C'est à la suite de la découverte de l'iode en 1812 dans les cendres d'algue que la flottille goémonière bretonne s'est réellement créée. La création de la première usine, au Conquet, en 1829, concrétise ce démarrage. Le succès ne se fait pas attendre, et dès 1860, la production d'iode est de 60 tonnes. Notons de suite que cette production requiert la fourniture de plus de 110 000 tonnes de laminaires fraîches, composées pour partie de goémons de coupe, et pour partie de goémon d'épave. D'abord alimentés par des pêcheurs et d'anciens navigants, les effectifs de goémoniers vont peu à peu se constituer à partir des populations paysannes littorales comme il est de règle quand la demande en main d'œuvre est importante. Un type nouveau de bateau est créé, il s'agit du sloup goémonier ou skloup. Issu du sloup de pêche, l'adaptation au goémon se fait en élargissant les formes pour accroître les capacités de charge. Dans ce même but, le fond du bateau ou strat est vaigré ou garni d'un caillebotis. Le tirant d'eau est réduit pour pouvoir fréquenter les petits fonds, réduisant ainsi le plan de dérive et par-là même les performances du bateau. Le grément consistant en une grand voile, foc et trinquette est simple, rapidement mis en place car lors de la coupe, le bateau est démâté.


C'est entre Plouguerneau et l'Aber Ildut que l'industrie de l'iode devient un véritable élément économique et social. La population locale trouve dans cette activité des gains que l'agriculture n'aurait pas permis. Dans les années 20, l'activité des usines et des flottilles est à son apogée. Près de 600 marins et goémoniers sont dénombrés entre Portsall et Porspoder. La coupe du goémon se fait à partir des skloups. Si certains d'entre eux sont effectivement des bateaux disposant de voiles, il faut aussi signaler une autre composante de la flottille. Il s'agit de bateaux de moindre taille de 5 mètres environ de longueur mus aux seuls avirons. La coupe se fait lors des grandes marées de la mi avril à mi septembre. Il y a en général 2 hommes par bateau, un patron et son matelot. Arrivés sur les lieux de pêche, les bateaux mouillent, les outils de coupe ou guillotines subissent un dernier affûtage, puis sont glissés sous les algues afin de les détacher de la roche. Ramenées à bord, les algues sont déversées dans la cale. La coupe dure tant que les algues sont accessibles. La remontée de la mer impose le retour au port où les charrettes attendent. Charretées après charretées, le bateau se vide et les algues sont épandues sur les dunes pour y être séchées. Il faut 3 jours pour mener le séchage à bien. Ensuite les algues sont mises en tas en attendant, soit leur brûlage pour la fabrication de la soude, soit leur expédition directe. La vie des goémoniers est une vie mixte, en mer lors des grandes marées, et à la ferme pour les mortes eaux.
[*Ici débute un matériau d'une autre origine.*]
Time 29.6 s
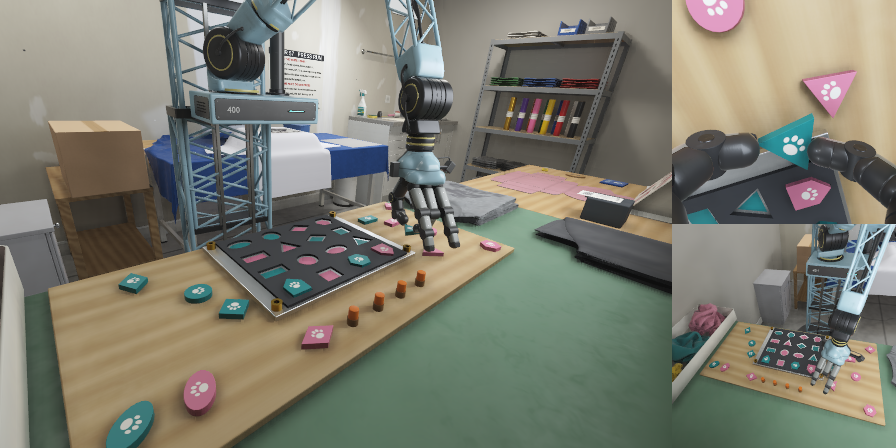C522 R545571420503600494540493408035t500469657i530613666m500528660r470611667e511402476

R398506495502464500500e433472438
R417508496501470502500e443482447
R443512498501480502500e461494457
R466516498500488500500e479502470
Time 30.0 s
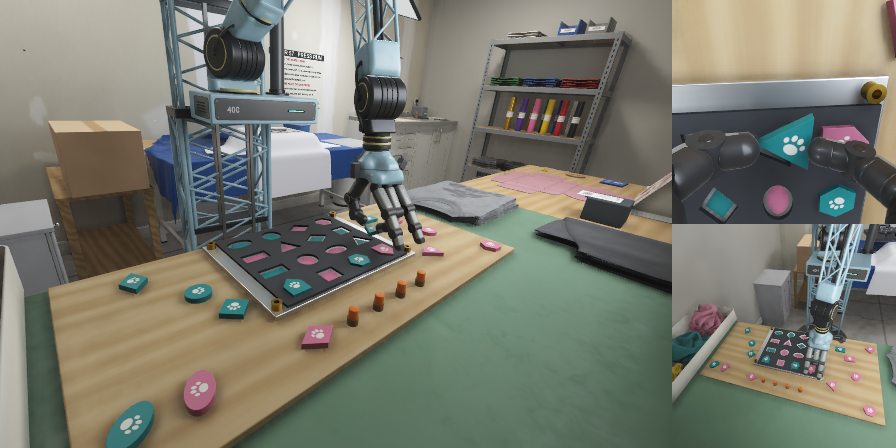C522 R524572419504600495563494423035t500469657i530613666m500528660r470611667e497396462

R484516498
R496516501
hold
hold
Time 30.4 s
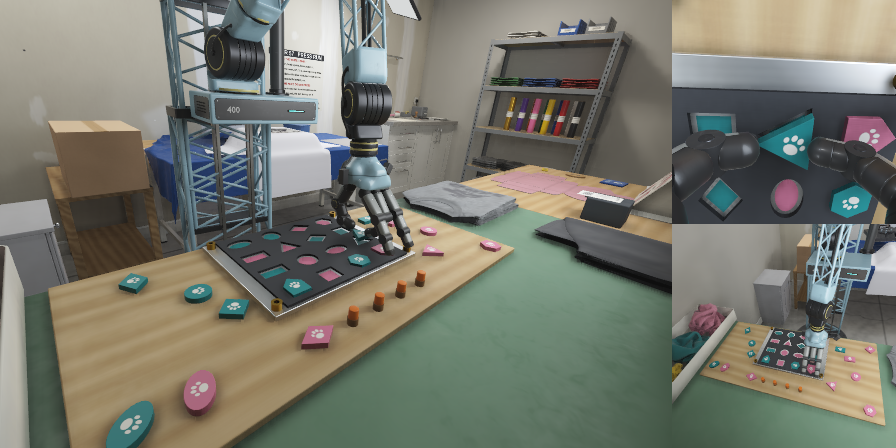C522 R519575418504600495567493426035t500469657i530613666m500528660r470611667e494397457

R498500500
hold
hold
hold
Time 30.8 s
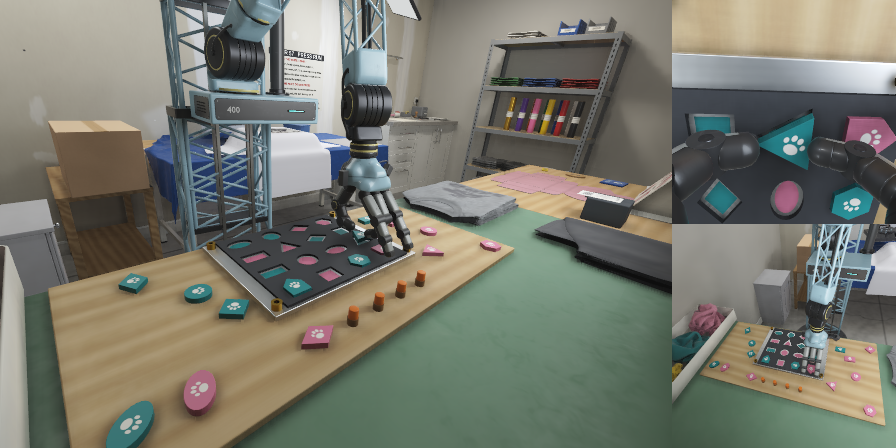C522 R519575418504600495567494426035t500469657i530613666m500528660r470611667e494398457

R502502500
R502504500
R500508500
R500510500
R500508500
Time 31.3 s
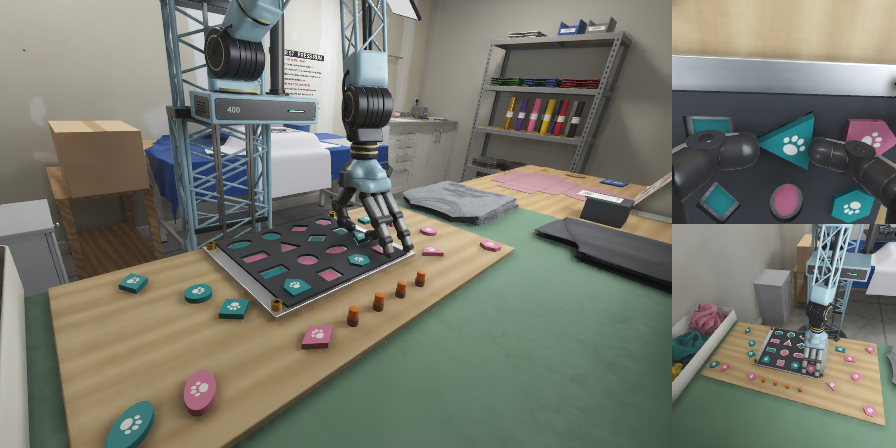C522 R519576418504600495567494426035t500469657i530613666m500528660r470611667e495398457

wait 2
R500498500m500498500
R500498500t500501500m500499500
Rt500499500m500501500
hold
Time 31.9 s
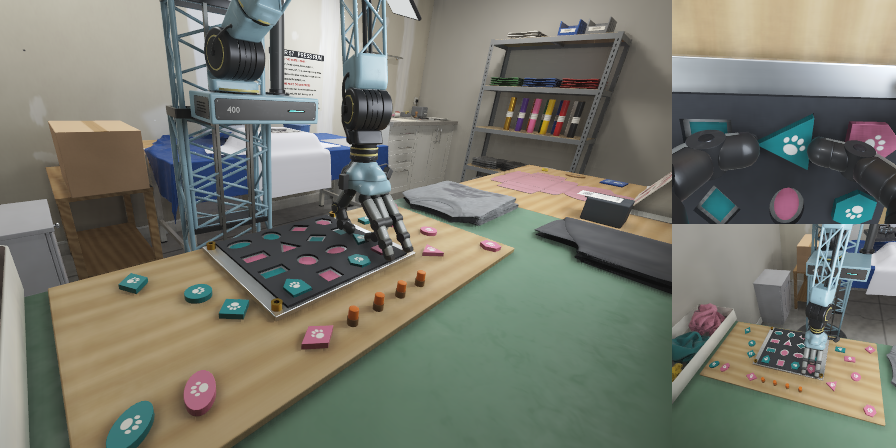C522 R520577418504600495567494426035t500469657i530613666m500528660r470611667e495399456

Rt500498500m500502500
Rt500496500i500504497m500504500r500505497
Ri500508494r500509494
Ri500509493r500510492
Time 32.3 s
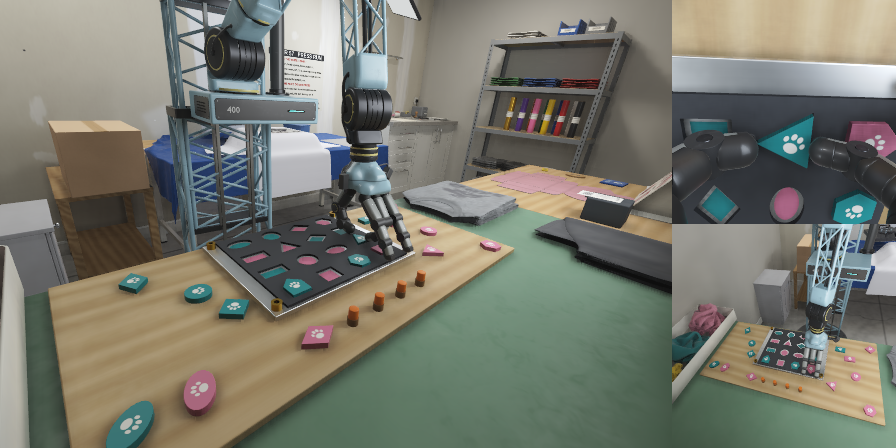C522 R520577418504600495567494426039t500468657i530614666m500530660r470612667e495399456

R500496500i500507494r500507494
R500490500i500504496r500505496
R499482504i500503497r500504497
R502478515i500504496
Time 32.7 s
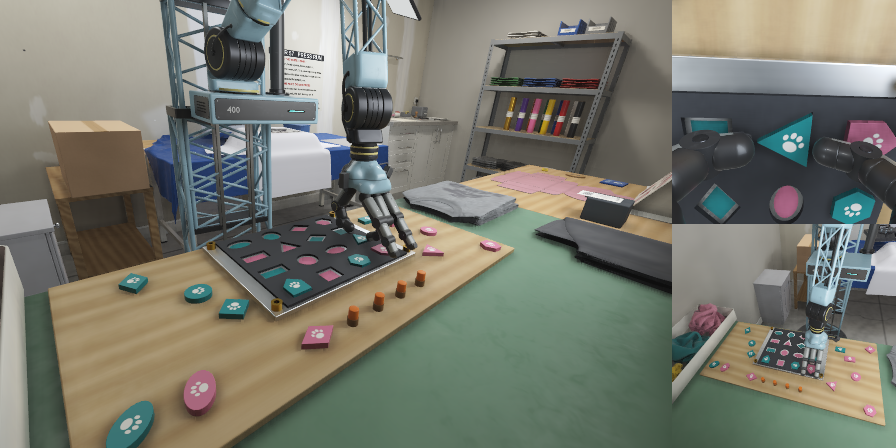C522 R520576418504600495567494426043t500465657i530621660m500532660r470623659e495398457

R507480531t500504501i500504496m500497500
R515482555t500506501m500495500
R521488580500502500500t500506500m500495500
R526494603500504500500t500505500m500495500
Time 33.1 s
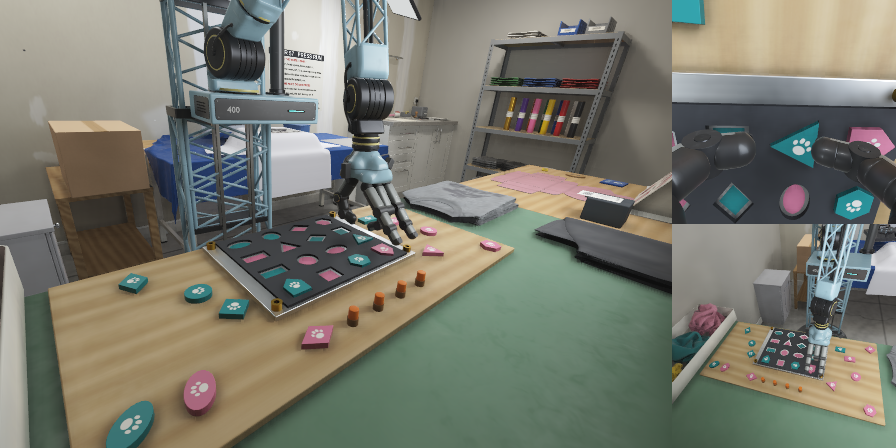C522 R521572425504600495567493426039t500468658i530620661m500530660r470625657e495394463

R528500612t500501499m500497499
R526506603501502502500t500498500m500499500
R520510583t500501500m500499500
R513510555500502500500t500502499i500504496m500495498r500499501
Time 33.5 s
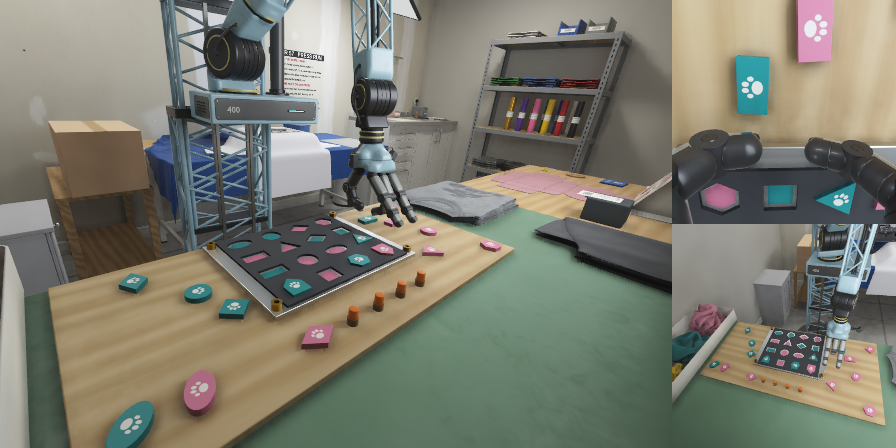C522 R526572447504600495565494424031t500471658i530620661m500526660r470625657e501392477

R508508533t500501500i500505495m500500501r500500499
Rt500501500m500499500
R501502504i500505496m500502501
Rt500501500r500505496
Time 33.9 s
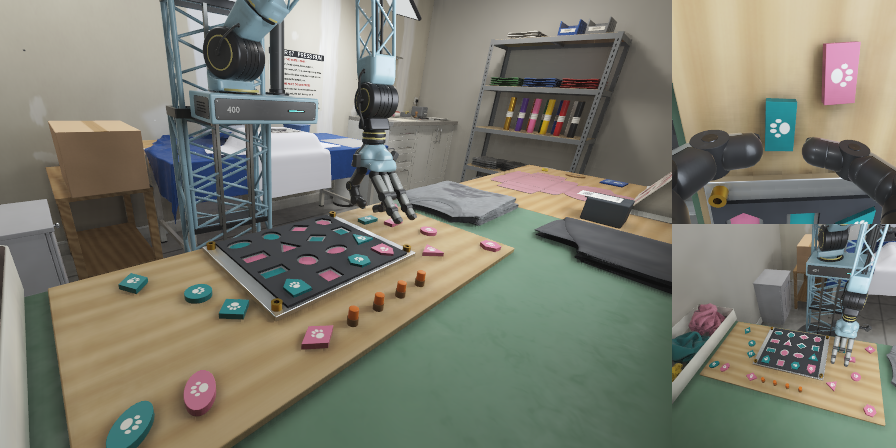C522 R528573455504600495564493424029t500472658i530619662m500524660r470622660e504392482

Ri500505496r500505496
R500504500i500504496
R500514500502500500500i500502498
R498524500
Après la guerre, la relance générale de l'économie tarde à se manifester au niveau de l'industrie des algues. L'iode a perdu son importance thérapeutique avec l'arrivée des antibiotiques. Par ailleurs, on en trouve sur le marché international des prix bien moins élevés que ceux imposés par l'industrie française. La flottille goémonière essaie tant bien que mal de subsister. Les besoins en laminaires stagnent, les départs à la retraite ne sont pas remplacés. Il reste heureusement une activité qui réclame des bras, la coupe des goémons de rive et le ramassage des goémons épaves assure une production de plus de 75 000 tonnes (en algue fraîche). La motorisation des bateaux est alors une priorité pour les organisations professionnelles.


La relance de l'activité goémonière survient au début des années 60. En effet, l'utilisation des alginates prend de plus en plus d'importance. Les alginates sont utilisés pour leurs qualités épaississantes et gélifiantes. Les industriels redeviennent consommateurs de laminaires. De nouveaux bateaux sont construits. Ils sont alors systématiquement motorisés. La volonté des goémoniers de s'insérer dans l'évolution sociale et économique globale se manifeste par la recherche d'une mécanisation des moyens de coupe. Ce sera chose faite en 1971 avec l'apparition du scoubidou hydraulique.